Overall Rating – 8/10
Pretty Please – Jackson Wang & Galantis
The final song on this list today is Jackson Wang and Galantis’ collaboration, titled Pretty Please. For those who are not familiar with Galantis, they bring the funky and groovy electronic-based instrumental that forms the backbone of Pretty Please to life. It is a really awesome backing for the song and feels super addictive. Jackson brings the vocals to the song. I really like his deep and raspy vocals in this song. He adds some unique colour to the song and the texture is super appealing over the electronic instrumentation. Music-wise, big ticks from me. My only complaint is the song goes by so quickly. Two and a half minutes is nothing. And especially with such a fun, groovy and upbeat instrumentation, it literally blurs by in a matter of seconds. I wished there was more to it, as every time I listen to Pretty Please, I am caught off guard by the unexpecting ending that comes out of nowhere.

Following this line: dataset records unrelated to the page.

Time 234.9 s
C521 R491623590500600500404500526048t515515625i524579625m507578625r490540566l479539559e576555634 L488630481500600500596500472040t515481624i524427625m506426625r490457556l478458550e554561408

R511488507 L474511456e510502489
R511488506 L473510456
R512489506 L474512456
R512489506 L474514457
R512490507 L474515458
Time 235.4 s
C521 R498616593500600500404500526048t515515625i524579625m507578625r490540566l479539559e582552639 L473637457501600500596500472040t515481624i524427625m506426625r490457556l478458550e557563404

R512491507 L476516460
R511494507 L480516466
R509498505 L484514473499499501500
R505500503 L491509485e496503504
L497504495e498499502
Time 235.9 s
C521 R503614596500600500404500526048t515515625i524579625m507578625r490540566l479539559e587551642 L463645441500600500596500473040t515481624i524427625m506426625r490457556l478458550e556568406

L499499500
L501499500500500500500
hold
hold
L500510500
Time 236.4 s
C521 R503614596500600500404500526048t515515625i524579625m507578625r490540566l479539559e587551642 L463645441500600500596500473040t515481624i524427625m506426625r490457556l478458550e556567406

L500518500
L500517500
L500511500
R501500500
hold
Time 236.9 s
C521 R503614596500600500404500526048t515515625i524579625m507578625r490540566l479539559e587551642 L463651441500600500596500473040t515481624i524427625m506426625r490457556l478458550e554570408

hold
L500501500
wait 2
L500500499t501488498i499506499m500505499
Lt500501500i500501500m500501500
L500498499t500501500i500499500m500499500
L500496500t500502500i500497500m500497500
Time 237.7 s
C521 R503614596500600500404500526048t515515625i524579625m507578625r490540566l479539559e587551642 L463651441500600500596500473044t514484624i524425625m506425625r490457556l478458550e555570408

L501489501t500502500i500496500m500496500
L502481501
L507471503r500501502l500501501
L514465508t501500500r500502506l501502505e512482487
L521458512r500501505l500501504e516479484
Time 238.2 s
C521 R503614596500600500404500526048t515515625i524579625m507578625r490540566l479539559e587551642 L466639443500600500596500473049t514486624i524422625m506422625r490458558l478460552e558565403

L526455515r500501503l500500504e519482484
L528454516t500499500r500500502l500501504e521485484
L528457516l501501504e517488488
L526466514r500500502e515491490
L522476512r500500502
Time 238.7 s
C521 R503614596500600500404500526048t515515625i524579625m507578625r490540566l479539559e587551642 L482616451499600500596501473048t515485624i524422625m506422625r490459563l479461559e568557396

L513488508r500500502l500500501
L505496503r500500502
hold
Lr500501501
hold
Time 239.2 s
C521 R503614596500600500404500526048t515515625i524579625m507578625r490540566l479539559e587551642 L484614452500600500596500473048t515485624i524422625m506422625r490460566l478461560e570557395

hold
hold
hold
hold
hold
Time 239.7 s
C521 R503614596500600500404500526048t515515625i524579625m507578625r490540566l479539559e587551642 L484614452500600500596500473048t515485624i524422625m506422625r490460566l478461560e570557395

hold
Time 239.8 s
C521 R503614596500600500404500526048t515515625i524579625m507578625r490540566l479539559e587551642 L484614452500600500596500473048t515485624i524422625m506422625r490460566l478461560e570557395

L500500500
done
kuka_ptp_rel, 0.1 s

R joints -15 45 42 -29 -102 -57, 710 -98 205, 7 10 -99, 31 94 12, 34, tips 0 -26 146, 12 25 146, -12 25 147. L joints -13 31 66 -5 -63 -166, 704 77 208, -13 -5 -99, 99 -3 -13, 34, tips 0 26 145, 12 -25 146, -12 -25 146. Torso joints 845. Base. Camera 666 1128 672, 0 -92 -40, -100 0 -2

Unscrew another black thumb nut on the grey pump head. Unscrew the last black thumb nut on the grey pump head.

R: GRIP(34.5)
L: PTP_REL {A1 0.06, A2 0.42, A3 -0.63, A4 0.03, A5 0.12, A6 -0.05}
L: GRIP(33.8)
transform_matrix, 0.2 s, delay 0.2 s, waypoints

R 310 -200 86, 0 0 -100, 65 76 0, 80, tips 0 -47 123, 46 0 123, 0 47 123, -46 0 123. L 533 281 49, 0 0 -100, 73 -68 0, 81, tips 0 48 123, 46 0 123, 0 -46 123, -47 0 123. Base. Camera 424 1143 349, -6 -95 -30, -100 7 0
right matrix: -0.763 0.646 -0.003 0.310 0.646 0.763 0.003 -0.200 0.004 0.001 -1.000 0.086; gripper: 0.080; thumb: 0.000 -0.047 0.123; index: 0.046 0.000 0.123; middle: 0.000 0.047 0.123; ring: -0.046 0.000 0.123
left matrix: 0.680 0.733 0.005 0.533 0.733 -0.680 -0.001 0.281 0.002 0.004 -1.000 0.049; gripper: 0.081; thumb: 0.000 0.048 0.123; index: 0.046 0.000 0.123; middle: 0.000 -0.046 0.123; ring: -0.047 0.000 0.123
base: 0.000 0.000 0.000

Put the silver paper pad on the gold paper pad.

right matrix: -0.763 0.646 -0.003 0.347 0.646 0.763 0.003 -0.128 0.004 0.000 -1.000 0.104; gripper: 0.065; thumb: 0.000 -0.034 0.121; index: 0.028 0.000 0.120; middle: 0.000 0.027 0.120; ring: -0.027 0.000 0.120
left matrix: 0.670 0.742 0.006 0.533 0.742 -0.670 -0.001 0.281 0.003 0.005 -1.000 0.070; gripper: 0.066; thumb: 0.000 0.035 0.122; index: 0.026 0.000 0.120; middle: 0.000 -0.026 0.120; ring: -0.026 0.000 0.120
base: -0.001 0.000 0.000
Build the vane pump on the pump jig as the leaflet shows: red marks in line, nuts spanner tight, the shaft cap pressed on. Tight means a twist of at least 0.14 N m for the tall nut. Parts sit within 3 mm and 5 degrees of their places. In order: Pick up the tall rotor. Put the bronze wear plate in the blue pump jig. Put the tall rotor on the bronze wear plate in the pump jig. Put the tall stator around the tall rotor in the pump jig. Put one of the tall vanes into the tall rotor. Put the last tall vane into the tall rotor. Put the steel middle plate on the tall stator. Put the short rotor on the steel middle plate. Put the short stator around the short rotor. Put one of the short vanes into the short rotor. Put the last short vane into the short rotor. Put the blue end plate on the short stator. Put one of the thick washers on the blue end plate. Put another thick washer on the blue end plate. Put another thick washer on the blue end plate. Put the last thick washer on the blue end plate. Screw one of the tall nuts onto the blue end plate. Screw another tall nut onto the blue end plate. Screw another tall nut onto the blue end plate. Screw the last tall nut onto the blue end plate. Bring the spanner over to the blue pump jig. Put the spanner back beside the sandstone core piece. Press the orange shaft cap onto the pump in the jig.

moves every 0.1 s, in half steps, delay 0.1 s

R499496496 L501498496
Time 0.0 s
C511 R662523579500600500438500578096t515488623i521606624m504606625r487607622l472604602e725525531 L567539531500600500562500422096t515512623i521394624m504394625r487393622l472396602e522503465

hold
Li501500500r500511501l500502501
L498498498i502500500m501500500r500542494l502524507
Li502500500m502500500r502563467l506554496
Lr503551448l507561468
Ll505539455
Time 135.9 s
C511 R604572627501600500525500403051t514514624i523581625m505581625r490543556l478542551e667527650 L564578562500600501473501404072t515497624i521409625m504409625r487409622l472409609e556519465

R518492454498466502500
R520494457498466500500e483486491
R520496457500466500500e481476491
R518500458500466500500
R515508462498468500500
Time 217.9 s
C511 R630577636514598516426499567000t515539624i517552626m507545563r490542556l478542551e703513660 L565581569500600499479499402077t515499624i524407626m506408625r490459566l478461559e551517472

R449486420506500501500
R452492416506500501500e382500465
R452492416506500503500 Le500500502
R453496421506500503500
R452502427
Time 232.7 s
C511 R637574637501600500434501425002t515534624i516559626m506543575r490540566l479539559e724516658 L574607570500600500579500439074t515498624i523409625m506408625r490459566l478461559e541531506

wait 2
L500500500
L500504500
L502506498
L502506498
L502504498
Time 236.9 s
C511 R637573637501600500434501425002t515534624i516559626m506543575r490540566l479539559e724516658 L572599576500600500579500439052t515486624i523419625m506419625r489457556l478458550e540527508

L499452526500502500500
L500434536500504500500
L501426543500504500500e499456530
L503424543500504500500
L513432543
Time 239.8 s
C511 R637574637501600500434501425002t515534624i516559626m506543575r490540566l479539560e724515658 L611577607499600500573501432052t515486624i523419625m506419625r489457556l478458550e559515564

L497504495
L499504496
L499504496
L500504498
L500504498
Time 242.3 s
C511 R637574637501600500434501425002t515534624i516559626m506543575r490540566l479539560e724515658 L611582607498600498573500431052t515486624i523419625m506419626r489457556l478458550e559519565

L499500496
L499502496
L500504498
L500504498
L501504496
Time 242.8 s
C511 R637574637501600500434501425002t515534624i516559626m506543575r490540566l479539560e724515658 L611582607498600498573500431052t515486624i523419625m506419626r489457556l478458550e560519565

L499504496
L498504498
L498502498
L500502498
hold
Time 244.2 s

The end of the music video gives a bit of context to the idea behind the video. Jackson has always wanted to shoot something along the lines of ’90s Hong Kong movie’ concept. And I agree with him that it is a pretty cool setting to shoot in. The video starts off with Jackson and his friends at a Chinese restaurant, watching a documentary about wolves, emphasising the idea of loyalty of friends and to partners. Enters the actress, the same one who played his love interest in 100 Ways. He notices that she left a pendant of a wolf and starts following her to get her attention down the street in a cool montage. And he doesn’t stop, presenting us with the first of the two loyalties. The second of the two loyalties is shown in the lead up to the dance choreography, where his friends (shown as wolves for a brief moment) come running from the restaurant to join him in the choreography shot at the end of the video. The video cuts to dark and it is revealed at he is still in the restaurant with his friends and he is holding the pendant. His eyes turns white, revealing him to be a wolf and is probably going to go searching for his female counterpart later on. The choreography in this video looks really cool and matches with the funky vibes of the song.